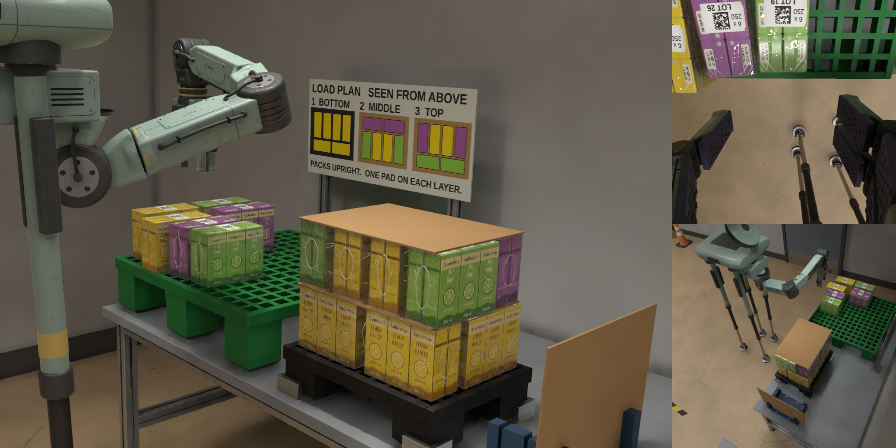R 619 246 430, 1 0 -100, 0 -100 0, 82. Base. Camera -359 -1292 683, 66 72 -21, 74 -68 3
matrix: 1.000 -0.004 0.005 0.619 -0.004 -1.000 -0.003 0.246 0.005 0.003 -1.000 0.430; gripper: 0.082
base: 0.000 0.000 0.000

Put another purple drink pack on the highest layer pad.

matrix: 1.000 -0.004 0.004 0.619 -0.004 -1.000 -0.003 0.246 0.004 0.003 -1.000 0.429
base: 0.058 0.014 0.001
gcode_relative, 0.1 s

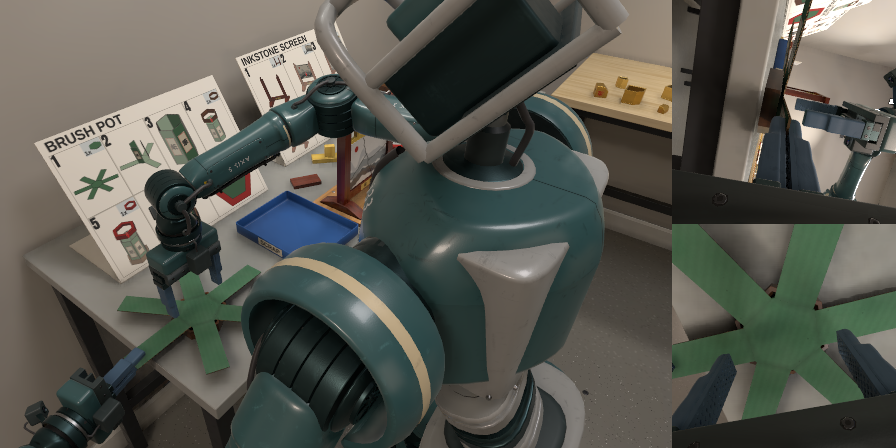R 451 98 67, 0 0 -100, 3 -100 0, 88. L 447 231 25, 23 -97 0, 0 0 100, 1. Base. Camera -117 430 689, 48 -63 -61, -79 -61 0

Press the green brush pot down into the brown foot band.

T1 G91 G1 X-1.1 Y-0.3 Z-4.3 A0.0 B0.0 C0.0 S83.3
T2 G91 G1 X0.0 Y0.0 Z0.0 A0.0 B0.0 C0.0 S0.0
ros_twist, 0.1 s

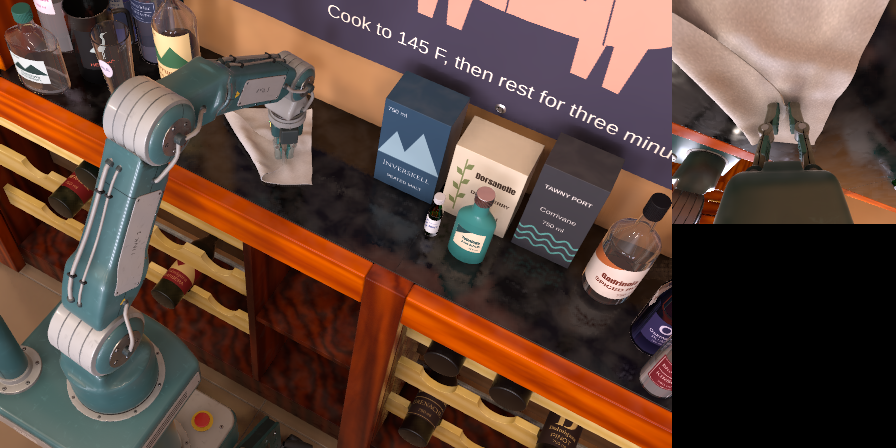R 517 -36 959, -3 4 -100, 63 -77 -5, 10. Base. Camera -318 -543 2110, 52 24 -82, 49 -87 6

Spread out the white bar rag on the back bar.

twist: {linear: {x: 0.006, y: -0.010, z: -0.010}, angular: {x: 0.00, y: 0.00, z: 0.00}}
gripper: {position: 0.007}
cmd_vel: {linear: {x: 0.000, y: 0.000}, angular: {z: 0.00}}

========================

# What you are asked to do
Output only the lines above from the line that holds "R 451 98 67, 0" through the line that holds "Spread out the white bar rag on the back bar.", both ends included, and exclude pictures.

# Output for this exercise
R 451 98 67, 0 0 -100, 3 -100 0, 88. L 447 231 25, 23 -97 0, 0 0 100, 1. Base. Camera -117 430 689, 48 -63 -61, -79 -61 0

Press the green brush pot down into the brown foot band.

T1 G91 G1 X-1.1 Y-0.3 Z-4.3 A0.0 B0.0 C0.0 S83.3
T2 G91 G1 X0.0 Y0.0 Z0.0 A0.0 B0.0 C0.0 S0.0
ros_twist, 0.1 s

R 517 -36 959, -3 4 -100, 63 -77 -5, 10. Base. Camera -318 -543 2110, 52 24 -82, 49 -87 6

Spread out the white bar rag on the back bar.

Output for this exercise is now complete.